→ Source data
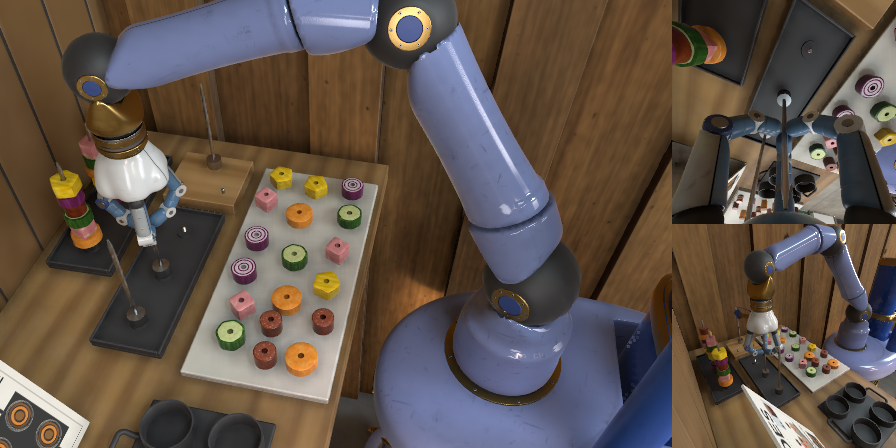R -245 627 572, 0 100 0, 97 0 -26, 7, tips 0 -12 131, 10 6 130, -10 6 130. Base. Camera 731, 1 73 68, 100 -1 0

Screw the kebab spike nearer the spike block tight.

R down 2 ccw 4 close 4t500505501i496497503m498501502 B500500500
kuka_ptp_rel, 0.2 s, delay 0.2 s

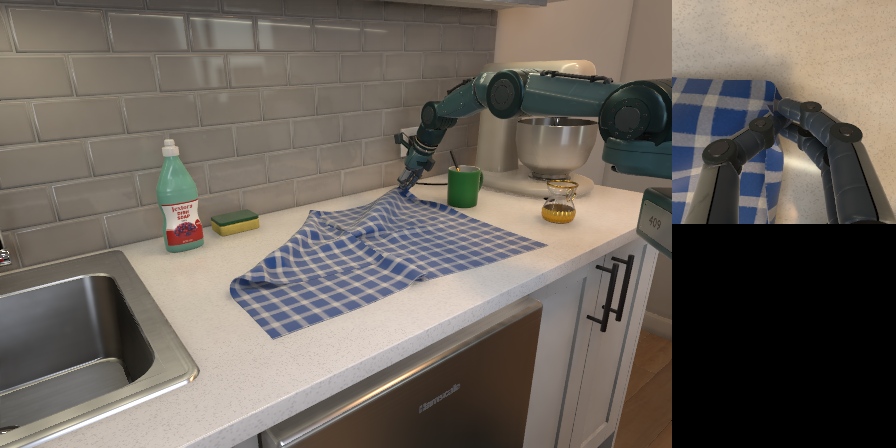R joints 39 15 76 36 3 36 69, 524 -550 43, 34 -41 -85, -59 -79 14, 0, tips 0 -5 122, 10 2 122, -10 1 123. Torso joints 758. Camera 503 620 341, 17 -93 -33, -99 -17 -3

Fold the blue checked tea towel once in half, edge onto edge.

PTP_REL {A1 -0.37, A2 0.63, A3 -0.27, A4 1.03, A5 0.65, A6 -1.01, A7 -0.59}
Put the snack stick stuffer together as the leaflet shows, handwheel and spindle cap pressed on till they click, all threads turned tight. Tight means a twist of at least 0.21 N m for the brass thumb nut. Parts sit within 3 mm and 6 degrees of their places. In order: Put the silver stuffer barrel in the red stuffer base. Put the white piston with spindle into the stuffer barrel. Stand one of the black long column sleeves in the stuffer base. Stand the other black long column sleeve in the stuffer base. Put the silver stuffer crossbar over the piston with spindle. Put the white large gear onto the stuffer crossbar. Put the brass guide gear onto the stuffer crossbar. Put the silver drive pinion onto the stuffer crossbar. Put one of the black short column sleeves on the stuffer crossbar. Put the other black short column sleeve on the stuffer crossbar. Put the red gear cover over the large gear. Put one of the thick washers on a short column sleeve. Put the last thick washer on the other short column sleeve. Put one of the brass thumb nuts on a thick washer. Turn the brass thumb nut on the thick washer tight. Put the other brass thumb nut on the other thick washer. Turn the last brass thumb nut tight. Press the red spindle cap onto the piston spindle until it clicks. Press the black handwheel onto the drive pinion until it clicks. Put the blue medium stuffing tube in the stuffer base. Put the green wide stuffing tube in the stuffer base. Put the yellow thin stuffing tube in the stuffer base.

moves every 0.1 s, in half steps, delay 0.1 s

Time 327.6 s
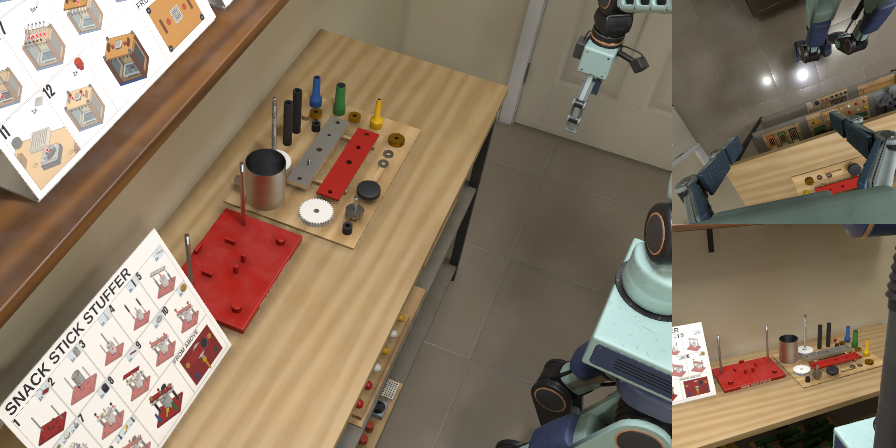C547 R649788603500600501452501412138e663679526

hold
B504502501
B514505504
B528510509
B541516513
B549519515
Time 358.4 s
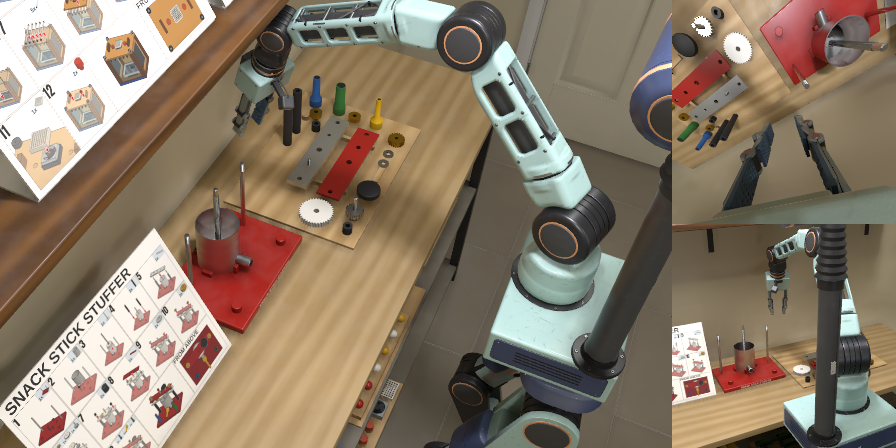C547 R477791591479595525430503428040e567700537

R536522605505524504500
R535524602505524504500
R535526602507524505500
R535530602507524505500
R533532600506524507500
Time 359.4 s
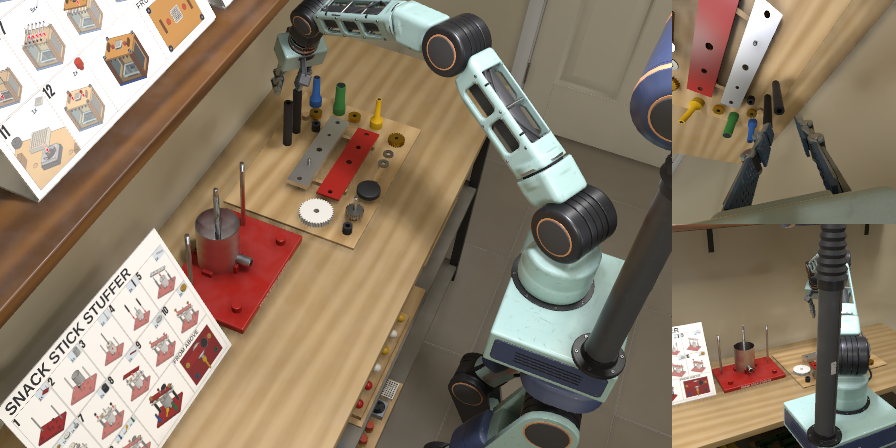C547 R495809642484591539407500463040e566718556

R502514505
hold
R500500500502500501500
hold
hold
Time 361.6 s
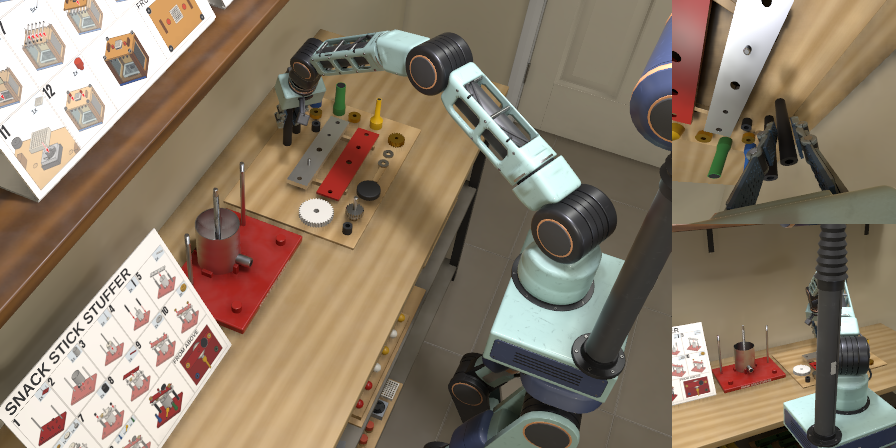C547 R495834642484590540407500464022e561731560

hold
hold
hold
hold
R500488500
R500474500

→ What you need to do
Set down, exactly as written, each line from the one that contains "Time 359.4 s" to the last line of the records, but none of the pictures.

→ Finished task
Time 359.4 s
C547 R495809642484591539407500463040e566718556

R502514505
hold
R500500500502500501500
hold
hold
Time 361.6 s
C547 R495834642484590540407500464022e561731560

hold
hold
hold
hold
R500488500
R500474500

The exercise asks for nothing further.